History

United Kingdom
- Name: HMS Wagtail
- Ordered: 11 December 1805
- Builder: James Lovewell, Great Yarmouth
- Laid down: February 1806
- Launched: 12 April 1806
- Fate: Wrecked 13 February 1807

General characteristics
- Class & type: Cuckoo-class schooner
- Tons burthen: 751⁄94 (bm)
- Length: 56 ft 4 in (17.2 m) (overall); 42 ft 4+1⁄8 in (12.9 m) (keel);
- Beam: 18 ft 3 in (5.6 m)
- Draught: Unladen: 5 ft 1+1⁄2 in (1.6 m); Laden: 7 ft 6+1⁄2 in (2.3 m);
- Depth of hold: 8 ft 5 in (2.6 m)
- Sail plan: Schooner
- Complement: 20
- Armament: 4 × 12-pounder carronades

= HMS Wagtail (1806) =

HMS Wagtail was a Royal Navy Cuckoo-class schooner launched in 1806 by James Lovewell at Great Yarmouth. Like many of her class and the related s, she succumbed to the perils of the sea relatively early in her career.
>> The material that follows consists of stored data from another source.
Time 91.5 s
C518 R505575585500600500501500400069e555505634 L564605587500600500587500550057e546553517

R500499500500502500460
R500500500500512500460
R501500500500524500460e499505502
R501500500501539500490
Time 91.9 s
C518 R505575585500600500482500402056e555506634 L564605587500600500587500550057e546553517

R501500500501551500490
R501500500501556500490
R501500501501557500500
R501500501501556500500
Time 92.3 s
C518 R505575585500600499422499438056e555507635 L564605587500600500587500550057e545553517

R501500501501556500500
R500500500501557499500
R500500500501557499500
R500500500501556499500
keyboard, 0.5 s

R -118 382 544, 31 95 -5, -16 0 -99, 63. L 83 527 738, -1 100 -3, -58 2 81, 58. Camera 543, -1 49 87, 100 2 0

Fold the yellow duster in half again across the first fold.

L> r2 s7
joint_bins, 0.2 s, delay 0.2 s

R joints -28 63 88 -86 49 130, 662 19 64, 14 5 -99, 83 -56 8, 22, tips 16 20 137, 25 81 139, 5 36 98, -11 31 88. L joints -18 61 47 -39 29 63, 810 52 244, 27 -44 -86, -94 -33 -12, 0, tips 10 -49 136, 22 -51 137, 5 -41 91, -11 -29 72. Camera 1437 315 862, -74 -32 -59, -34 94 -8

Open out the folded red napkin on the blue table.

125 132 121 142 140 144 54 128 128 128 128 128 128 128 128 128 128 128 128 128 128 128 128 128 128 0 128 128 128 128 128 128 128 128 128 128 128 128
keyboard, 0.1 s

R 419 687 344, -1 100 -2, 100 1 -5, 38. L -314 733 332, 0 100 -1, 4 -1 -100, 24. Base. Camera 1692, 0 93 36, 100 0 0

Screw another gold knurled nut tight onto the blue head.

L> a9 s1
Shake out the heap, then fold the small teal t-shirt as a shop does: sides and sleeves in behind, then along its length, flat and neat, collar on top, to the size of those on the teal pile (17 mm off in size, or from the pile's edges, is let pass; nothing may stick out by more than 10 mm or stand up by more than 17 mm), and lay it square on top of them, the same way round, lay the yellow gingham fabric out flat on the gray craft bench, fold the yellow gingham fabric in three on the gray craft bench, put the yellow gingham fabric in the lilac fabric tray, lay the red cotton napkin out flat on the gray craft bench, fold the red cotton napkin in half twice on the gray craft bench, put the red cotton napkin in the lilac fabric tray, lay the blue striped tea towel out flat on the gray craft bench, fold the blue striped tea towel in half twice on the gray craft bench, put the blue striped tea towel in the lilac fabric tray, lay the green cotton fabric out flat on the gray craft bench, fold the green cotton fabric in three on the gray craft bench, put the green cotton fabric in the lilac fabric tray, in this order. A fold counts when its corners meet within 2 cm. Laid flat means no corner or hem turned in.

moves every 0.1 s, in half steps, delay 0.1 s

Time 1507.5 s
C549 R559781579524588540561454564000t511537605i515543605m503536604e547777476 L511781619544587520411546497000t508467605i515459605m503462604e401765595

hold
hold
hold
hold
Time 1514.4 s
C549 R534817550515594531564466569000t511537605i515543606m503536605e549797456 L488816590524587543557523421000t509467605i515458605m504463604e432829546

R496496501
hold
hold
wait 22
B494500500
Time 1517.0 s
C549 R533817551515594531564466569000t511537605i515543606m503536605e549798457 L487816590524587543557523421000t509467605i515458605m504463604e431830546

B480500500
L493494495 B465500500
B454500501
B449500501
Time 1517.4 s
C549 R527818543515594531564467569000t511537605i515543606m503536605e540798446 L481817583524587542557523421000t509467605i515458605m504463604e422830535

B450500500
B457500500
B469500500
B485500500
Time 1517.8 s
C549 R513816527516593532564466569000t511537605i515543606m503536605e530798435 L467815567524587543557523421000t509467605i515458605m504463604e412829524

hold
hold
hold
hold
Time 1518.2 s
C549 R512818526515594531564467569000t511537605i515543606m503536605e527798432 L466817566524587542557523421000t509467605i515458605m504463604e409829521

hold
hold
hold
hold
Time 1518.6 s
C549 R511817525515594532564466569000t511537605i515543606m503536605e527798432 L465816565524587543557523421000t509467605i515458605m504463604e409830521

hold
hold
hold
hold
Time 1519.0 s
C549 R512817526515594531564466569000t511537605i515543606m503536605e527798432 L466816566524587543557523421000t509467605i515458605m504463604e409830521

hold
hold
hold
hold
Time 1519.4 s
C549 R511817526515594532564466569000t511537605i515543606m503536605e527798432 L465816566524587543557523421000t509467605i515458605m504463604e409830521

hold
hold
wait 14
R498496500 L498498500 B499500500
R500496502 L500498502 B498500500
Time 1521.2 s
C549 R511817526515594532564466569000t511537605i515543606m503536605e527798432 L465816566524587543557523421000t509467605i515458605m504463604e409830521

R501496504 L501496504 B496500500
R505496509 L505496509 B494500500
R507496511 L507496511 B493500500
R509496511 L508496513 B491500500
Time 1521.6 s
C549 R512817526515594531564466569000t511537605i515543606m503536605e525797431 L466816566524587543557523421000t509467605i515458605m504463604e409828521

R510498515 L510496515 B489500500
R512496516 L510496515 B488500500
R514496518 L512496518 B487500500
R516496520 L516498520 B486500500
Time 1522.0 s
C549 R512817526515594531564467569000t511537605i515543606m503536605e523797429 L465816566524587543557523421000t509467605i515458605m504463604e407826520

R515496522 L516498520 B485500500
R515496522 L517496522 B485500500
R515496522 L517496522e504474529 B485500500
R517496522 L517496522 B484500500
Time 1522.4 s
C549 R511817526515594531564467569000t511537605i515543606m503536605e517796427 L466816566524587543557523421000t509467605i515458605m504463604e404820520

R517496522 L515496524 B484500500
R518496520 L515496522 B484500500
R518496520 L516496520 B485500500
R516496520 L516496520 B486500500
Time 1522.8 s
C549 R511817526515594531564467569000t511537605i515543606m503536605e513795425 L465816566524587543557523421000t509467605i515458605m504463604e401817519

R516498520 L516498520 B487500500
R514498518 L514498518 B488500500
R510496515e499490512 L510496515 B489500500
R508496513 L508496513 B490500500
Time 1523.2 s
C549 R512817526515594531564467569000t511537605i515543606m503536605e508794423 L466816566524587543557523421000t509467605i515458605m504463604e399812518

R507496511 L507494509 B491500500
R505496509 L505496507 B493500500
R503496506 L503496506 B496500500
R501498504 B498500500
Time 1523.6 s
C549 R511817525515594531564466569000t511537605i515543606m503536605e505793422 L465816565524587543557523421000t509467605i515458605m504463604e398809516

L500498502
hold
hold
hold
She was commissioned in 1806 under Lieutenant William Cullis. She was wrecked on 13 February 1807 at Vila Franca do Campo, São Miguel in the Azores, three hours after her sister ship was wrecked, and near Woodcock's water-logged remains. Both vessels had been anchored in the shelter of an islet off the town when a gale came up. Because of the storm they were unable to clear the land.

Wagtail's cables held until 8 pm. Then her cables parted, and with waves breaking over her, Cullis ran her ashore. One man of the 18 men in her crew drowned.